La molécule étant dans le domaine public, des concurrents de l'aspirine des Usines du Rhône émergent dans les années 1930. Un des plus sérieux est Aspro, qui, en 1932, propose un médicament vendu par conditionnement unitaire sous bande, donc facile à transporter et à utiliser. Aspro mise très vite sur la publicité pour faire connaître son produit. On trouve fréquemment des pleines pages couleur dans les magazines féminins :

Marie-Claire 22 décembre 1939

Les indications semblent faire d'Aspro un médicament miracle qui a réponse à tout. Face aux sobres publicités de l'Aspirine Usines du Rhône, Aspro choisit la proximité avec l'utilisateur et met en scène des consommateurs qui apportent leurs témoignages enthousiastes. Des visages familiers et souriants conseillent le public. Le soldat de la "drôle de guerre" tient le coup grâce à Aspro :

Marie-Claire 21 mars 1940

En mars 1940, ce soldat n'a à combattre que les rhumes et la grippe. La femme qui l'attend à la maison a, elle aussi, recours au médicament miracle :

Marie-Claire 10 mai 1940

Le chapeau publicitaire "En Mai faites ce qu'il vous plaît" tombe mal : le 10 mai 1940 les nazis lancent l'offensive sur la Belgique et la France et les populations seront bientôt en fuite sur les routes.

La paix revenue, les affaires reprennent. Les Usines du Rhône gardent la figure de l'infirmière, relais de l'autorité médicale, préparant la prise du médicament.

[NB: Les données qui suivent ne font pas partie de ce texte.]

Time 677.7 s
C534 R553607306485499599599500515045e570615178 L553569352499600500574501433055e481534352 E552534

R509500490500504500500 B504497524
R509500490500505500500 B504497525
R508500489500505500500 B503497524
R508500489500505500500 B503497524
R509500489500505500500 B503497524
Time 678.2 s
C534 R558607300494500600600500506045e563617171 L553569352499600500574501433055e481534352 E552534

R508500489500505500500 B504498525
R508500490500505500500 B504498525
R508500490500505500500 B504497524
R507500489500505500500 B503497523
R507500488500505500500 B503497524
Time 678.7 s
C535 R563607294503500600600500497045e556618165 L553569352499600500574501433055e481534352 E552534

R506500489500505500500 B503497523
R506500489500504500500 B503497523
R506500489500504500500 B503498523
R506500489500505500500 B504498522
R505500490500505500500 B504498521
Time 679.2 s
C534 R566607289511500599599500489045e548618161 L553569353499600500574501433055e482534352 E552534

Dépliant de pharmacie 1957

L'utilisation de la couleur verte installe le médicament dans l'univers de la pharmacie et des ordonnances médicales. A l'opposé, Aspro joue la carte de la proximité avec le public par des publicités inspirées des situations de la vie quotidienne qui font défiler une cohorte de travailleurs, dont le visage euphorique témoigne de l'efficacité du produit. Le slogan "Ouf, merci Aspro", facile à mémoriser, est vite devenu populaire. Voici la brave ménagère :

Modes et Travaux 1956

Un facteur, tout droit sorti du film "Jour de Fête" de Jacques Tati :

Modes et Travaux décembre 1956

Le boucher fait part aussi de son soulagement :

Modes et Travaux décembre 1968

La marque qui avait oublié les plus jeunes, s'intéresse à eux en 1973 avec cette publicité qui montre un enfant dans un sympathique désordre. 1968 est passé par là avec son slogan "Il est interdit d'interdire".

Modes et Travaux, janvier 1973

Pour terminer ce rapide tour d'horizon, voici une publicité de Savignac pour Aspro qui a été éditée sous forme d'affiche. Elle témoigne du grand talent de l'artiste qui s'affranchit des codes de la marque pour montrer la souffrance plutôt que la guérison. A noter que la voiture, valorisée durant les années 50, peut avoir une image négative.

Savignac, carte crédits Bibliothèque Forney, 1964

J'ai trouvé de nombreux renseignements dans l'article d'André Frogerais "L'Aspirine en France : un affrontement franco-allemand" /hal.archives-ouvertes.fr/hal-00848459/document/hal.archives-ouvertes.fr/hal-00848459/document.

Il y retrace les relations commerciales compliquées entre les deux pays revendiquant chacun la propriété du produit.